Temizlik başladı Temizlik başladı

Erzincan’ın İliç ilçesindeki Altın madeninde meydana gelen ve 9 yurttaşımızın toprak altında kaldığı facia ile ilgili olarak Jeoloji Yüksek Mühendisi Ali Baltaş yaptığı açıklamada, “Altını aşırı talep eden insanoğlu aslında kendine zarar veriyor” dedi.
İŞTE O AÇIKLAMA: 
Günümüzde zorunlu gereksinmelerin dışında takı, tasarruf aracı gibi insanlar tarafından yapay nedenlerle altın madenciliği yaygın olarak sürdürülmektedir. Altın madenciliğinde en yüksek karlılığı sağlamak için de doğal çevreye geri dönüşü olmayan zararlar veren siyanür kullanılmaktadır. Söz konusu üretim yönteminde belirli bir tenörün üzerinde altın içeren kayaçlar kazıldıktan sonra siyanür havuzlarına dökülerek çevre kayaçlardan ayrılırlar. 

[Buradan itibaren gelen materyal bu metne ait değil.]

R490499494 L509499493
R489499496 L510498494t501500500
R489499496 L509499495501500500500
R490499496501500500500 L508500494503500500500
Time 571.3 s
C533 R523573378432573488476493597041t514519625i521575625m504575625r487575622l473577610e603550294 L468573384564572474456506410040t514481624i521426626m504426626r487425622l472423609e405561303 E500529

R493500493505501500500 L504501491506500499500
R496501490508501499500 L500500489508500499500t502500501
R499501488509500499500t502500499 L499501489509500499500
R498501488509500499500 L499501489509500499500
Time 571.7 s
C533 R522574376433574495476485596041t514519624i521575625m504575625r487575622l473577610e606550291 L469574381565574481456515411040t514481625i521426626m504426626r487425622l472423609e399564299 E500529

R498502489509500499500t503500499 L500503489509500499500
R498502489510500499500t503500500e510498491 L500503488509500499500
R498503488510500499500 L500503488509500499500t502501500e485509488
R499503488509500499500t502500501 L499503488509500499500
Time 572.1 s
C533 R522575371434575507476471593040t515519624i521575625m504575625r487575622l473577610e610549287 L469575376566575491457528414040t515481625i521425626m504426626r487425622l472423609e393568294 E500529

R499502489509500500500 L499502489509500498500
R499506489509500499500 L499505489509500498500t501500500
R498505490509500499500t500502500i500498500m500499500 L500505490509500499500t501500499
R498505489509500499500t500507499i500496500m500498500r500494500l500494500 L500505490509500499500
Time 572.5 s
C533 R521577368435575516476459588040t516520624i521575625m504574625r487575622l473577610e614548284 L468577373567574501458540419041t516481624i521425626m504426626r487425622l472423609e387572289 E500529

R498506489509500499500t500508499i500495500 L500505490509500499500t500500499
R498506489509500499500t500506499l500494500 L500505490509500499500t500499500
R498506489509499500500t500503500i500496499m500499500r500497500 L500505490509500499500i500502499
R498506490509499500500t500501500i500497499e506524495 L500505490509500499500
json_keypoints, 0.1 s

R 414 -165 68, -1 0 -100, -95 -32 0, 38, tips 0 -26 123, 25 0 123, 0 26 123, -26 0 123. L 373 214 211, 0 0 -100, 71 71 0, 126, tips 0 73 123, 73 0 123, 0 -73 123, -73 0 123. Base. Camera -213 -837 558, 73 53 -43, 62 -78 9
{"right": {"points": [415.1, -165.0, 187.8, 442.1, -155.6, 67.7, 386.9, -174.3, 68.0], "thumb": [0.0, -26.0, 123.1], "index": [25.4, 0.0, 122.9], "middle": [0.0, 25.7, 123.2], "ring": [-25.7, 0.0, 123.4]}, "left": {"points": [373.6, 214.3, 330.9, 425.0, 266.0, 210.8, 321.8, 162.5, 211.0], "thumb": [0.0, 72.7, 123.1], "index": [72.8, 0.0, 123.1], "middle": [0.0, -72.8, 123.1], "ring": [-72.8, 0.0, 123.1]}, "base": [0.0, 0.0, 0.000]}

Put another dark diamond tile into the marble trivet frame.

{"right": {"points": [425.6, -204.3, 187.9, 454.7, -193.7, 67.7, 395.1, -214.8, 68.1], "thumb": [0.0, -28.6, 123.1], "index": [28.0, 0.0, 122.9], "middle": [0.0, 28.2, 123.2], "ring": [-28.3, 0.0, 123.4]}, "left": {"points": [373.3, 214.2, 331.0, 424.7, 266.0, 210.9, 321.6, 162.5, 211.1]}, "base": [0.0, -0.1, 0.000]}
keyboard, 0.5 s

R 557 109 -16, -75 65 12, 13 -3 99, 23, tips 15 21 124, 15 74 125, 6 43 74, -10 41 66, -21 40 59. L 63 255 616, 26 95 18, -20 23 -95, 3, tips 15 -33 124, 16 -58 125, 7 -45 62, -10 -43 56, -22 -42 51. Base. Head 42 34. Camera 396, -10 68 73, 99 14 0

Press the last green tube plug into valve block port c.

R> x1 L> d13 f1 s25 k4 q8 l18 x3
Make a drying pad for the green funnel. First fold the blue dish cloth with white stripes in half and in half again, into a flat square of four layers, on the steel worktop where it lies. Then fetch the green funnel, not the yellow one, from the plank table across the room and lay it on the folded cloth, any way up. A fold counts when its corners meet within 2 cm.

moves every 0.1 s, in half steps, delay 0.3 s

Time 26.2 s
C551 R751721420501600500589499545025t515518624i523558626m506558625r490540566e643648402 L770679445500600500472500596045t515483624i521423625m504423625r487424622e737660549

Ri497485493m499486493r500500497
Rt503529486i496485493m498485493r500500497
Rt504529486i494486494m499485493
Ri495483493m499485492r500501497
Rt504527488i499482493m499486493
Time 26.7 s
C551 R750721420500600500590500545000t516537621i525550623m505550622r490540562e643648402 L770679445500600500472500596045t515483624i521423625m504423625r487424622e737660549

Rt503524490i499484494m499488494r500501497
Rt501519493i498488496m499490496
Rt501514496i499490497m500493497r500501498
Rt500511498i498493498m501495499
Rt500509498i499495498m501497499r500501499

Günümüzde dünyada bir yılda üretilen 3000 tondan fazla altının yüzde 90’ı siyanürle üretilmektedir. Altın elde edildikten sonra kalan siyanürlü pasa; akarak su kaynaklarına karışabilmekte, tozarak hava kalitesini olumsuz yönde etkileyebilmekte, dağaya karışarak da yaban hayatı, toprak kalitesini ve iklimi olumsuz etkileyebilmektedir. Böylece siyanürle altın madenciliği ile doğrudan ekosisteme zarar vermenin yanı sıra iklim üzerinde de olumsuz etkiler de meydana gelebilmektedir. Çünkü çok uluslu şirketler çoğu zaman üretim sürecini tamamlamadan ürettikleri altının çok büyük bir kısmını alıp gitmekte, geriye tahrip edilmiş bir arazi, suyu kirletilmiş ve ağaçları yok edilmiş bir doğa, ağır metaller ve siyanür başta olmak üzere kimyasallarla kirletilmiş topraklar bırakmaktadırlar.
Madencilik ve ilgili endüstriler bir ülkenin sosyo-ekonomik kalkınması için gereklidir. Ancak altın madenleri özelinde baktığımızda; zorunlu gereksinmelerin dışında takı, tasarruf aracı gibi insanlar tarafından yapay nedenlerle aşırı talep oluşturularak yapılması çevre üzerindeki çok uzun yıllar sürecek olumsuz etkiler oluşturmaktadır. İnsanoğlu, hayati bir gereksiniminin olmadığı altını mücevher ve yatırım aracı gibi yapay nedenlerle talep ederek doğaya, çevreye ve dolayısıyla aslında kendine zarar vermektedir.
Madenler milyonlarca yılda yerkabuğunda oluşmuş ve bir daha yerine konulamayan ulusal değerlerimizdir. Kamu eliyle, gerektiği kadar ve tüm çevresel önlemler alınarak üretilmelidirler.